Claudio Del Frate, Corriere della Sera 13/9/2015, 13 settembre 2015
L’INNO RIVISTO DEGLI SVIZZERI
Nel Paese della democrazia diretta, anche l’inno nazionale viene scelto con un referendum tra i cittadini. Nel medesimo Paese, dove quasi un residente su quattro è nato fuori dei confini della patria, dal nuovo testo spariscono gli ottocenteschi riferimenti a Dio che bacia il sacro suolo per far spazio a parole come solidarietà e pluralità. Da ieri la Svizzera ha un nuovo inno nazionale, scaturito fra tre candidati grazie a una votazione via web; e il nuovo testo, anche se difficilmente vincerà il Nobel per la letteratura, dice molto su come il Paese è cambiato e su come si percepisce.
Il governo di Berna, circa un mese fa, si era reso conto che l’orgoglio nazionale non era sufficientemente sollecitato dalle parole e dalla musica del brano composto nel 1841 dal monaco cistercense Alberik Zwyssig, l’equivalente elvetico di Goffredo Mameli: pochissimi cittadini lo conoscevano, ancor meno quelli che erano in grado di intonarlo. La ragione? Un testo ritenuto troppo datato e non al passo con l’immagine della nazione. È stato perciò indetto un concorso nazionale per scrivere il nuovo inno che evidentemente ha toccato una corda sensibile: nel giro di poche settimane sono piovute oltre 200 proposte. Precisazione: la richiesta riguardava la sola riscrittura del testo mentre la musica resta quella composta dall’abate Zwyssig.
La rosa si è ridotta a tre proposte, il referendum via internet ieri ha decretato vincitrice quella firmata dallo zurighese Werner Widmer. «Sia la nostra società luogo di pluralità» proclama la canzone, laddove fino a ieri riecheggiava «l’Alpe che rosseggia che a pregar t’atteggia..». Del resto la Svizzera è o non è il Paese con il più alto tasso europeo d’immigrati (22,7%)? È o non è la nazione che fin dalla sua origine ha riunito sotto la stessa legge genti di lingua e religioni diverse nel cuore dell’Europa che si scannava in nome di Dio? Il melting pot elvetico è in piena evoluzione: se nell’immediato dopoguerra la spinta arrivò da italiani, portoghesi e greci, adesso i nuovi cittadini approdano dalla Turchia, dal disgregarsi dell’ex Jugoslavia, dall’Africa. E il cambiamento non è finito: nel corso del 2015 il governo prevede di dare ospitalità a 29mila richiedenti asilo politico, un’enormità in un Paese di 8 milioni di abitanti (l’Europa, che di residenti ne ha 240 milioni, è in lite per dividersene 160mila).

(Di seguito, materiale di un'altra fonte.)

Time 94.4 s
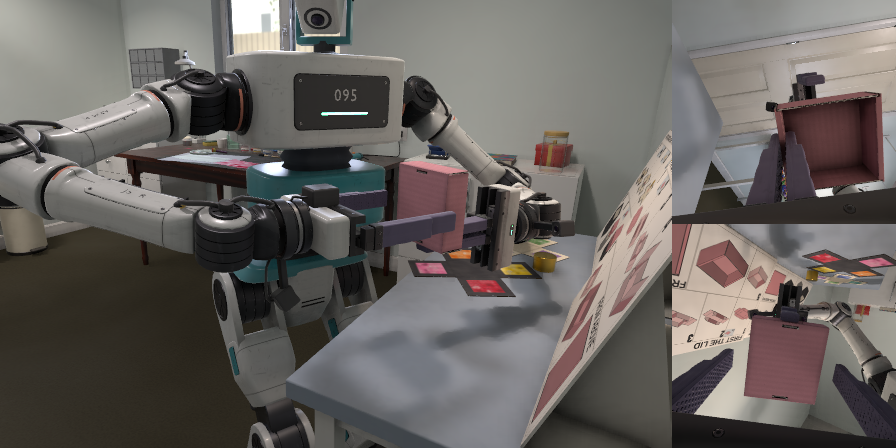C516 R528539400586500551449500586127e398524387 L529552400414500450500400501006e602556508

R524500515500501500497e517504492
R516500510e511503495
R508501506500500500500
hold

Insomma, ci sarà bisogno di note e di versi in grado di spronare la coesione e l’unità nazionale visto che il nuovo inno non sembra nascere sotto la stella più fortunata: ieri pomeriggio, nel centro di Berna, la polizia ha dovuto sedare disordini scoppiati tra attivisti curdi e rivali turchi. Tutti regolarmente residenti in Svizzera.